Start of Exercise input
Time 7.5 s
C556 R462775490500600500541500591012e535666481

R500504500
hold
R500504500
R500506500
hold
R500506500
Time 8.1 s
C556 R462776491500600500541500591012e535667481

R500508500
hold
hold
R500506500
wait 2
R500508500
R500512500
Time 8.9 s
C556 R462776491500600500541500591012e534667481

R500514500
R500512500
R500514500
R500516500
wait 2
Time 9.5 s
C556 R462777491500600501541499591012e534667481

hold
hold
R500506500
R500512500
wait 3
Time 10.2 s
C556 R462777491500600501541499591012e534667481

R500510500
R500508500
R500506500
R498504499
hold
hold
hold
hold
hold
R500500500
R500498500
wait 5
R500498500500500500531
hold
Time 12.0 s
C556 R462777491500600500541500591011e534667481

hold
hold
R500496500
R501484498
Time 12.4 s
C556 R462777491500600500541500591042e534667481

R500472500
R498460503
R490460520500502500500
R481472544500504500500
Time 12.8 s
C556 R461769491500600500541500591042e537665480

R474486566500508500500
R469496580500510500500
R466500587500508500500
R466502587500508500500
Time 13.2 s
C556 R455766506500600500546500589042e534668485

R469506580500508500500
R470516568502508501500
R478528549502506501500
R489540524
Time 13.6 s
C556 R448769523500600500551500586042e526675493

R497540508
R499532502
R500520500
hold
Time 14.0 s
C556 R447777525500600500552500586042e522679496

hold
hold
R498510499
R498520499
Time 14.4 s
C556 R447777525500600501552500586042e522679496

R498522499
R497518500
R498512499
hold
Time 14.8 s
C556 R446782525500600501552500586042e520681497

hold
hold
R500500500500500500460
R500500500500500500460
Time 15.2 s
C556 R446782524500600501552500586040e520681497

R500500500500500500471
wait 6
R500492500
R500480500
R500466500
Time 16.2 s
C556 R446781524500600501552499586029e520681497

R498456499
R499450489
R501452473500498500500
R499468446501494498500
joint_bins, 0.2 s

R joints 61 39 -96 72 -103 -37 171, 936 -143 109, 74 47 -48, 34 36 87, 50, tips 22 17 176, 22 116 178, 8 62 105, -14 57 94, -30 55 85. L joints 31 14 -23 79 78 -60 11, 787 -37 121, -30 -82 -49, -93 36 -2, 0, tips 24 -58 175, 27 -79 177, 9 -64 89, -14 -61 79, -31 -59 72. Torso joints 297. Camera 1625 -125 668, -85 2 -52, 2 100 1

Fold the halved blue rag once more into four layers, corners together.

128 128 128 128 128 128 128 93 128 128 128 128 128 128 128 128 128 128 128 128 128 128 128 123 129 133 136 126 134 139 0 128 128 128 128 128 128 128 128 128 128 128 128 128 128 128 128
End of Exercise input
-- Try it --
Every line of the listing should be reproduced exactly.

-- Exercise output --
Time 7.5 s
C556 R462775490500600500541500591012e535666481

R500504500
hold
R500504500
R500506500
hold
R500506500
Time 8.1 s
C556 R462776491500600500541500591012e535667481

R500508500
hold
hold
R500506500
wait 2
R500508500
R500512500
Time 8.9 s
C556 R462776491500600500541500591012e534667481

R500514500
R500512500
R500514500
R500516500
wait 2
Time 9.5 s
C556 R462777491500600501541499591012e534667481

hold
hold
R500506500
R500512500
wait 3
Time 10.2 s
C556 R462777491500600501541499591012e534667481

R500510500
R500508500
R500506500
R498504499
hold
hold
hold
hold
hold
R500500500
R500498500
wait 5
R500498500500500500531
hold
Time 12.0 s
C556 R462777491500600500541500591011e534667481

hold
hold
R500496500
R501484498
Time 12.4 s
C556 R462777491500600500541500591042e534667481

R500472500
R498460503
R490460520500502500500
R481472544500504500500
Time 12.8 s
C556 R461769491500600500541500591042e537665480

R474486566500508500500
R469496580500510500500
R466500587500508500500
R466502587500508500500
Time 13.2 s
C556 R455766506500600500546500589042e534668485

R469506580500508500500
R470516568502508501500
R478528549502506501500
R489540524
Time 13.6 s
C556 R448769523500600500551500586042e526675493

R497540508
R499532502
R500520500
hold
Time 14.0 s
C556 R447777525500600500552500586042e522679496

hold
hold
R498510499
R498520499
Time 14.4 s
C556 R447777525500600501552500586042e522679496

R498522499
R497518500
R498512499
hold
Time 14.8 s
C556 R446782525500600501552500586042e520681497

hold
hold
R500500500500500500460
R500500500500500500460
Time 15.2 s
C556 R446782524500600501552500586040e520681497

R500500500500500500471
wait 6
R500492500
R500480500
R500466500
Time 16.2 s
C556 R446781524500600501552499586029e520681497

R498456499
R499450489
R501452473500498500500
R499468446501494498500
joint_bins, 0.2 s

R joints 61 39 -96 72 -103 -37 171, 936 -143 109, 74 47 -48, 34 36 87, 50, tips 22 17 176, 22 116 178, 8 62 105, -14 57 94, -30 55 85. L joints 31 14 -23 79 78 -60 11, 787 -37 121, -30 -82 -49, -93 36 -2, 0, tips 24 -58 175, 27 -79 177, 9 -64 89, -14 -61 79, -31 -59 72. Torso joints 297. Camera 1625 -125 668, -85 2 -52, 2 100 1

Fold the halved blue rag once more into four layers, corners together.

128 128 128 128 128 128 128 93 128 128 128 128 128 128 128 128 128 128 128 128 128 128 128 123 129 133 136 126 134 139 0 128 128 128 128 128 128 128 128 128 128 128 128 128 128 128 128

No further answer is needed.